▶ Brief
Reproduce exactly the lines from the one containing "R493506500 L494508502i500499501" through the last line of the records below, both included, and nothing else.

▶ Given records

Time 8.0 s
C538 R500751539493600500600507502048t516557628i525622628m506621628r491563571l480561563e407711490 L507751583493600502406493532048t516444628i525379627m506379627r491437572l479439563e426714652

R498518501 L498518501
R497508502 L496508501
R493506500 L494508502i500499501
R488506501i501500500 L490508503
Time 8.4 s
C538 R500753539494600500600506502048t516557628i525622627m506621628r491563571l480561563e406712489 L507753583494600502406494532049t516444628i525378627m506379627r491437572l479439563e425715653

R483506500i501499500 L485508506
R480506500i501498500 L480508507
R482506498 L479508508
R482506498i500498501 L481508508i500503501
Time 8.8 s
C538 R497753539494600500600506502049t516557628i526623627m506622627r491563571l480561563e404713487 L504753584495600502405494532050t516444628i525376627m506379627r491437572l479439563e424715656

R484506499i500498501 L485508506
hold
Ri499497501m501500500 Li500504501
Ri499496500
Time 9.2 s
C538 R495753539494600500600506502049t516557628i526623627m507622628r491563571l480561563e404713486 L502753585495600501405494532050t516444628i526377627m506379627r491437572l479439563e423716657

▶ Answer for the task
R493506500 L494508502i500499501
R488506501i501500500 L490508503
Time 8.4 s
C538 R500753539494600500600506502048t516557628i525622627m506621628r491563571l480561563e406712489 L507753583494600502406494532049t516444628i525378627m506379627r491437572l479439563e425715653

R483506500i501499500 L485508506
R480506500i501498500 L480508507
R482506498 L479508508
R482506498i500498501 L481508508i500503501
Time 8.8 s
C538 R497753539494600500600506502049t516557628i526623627m506622627r491563571l480561563e404713487 L504753584495600502405494532050t516444628i525376627m506379627r491437572l479439563e424715656

R484506499i500498501 L485508506
hold
Ri499497501m501500500 Li500504501
Ri499496500
Time 9.2 s
C538 R495753539494600500600506502049t516557628i526623627m507622628r491563571l480561563e404713486 L502753585495600501405494532050t516444628i526377627m506379627r491437572l479439563e423716657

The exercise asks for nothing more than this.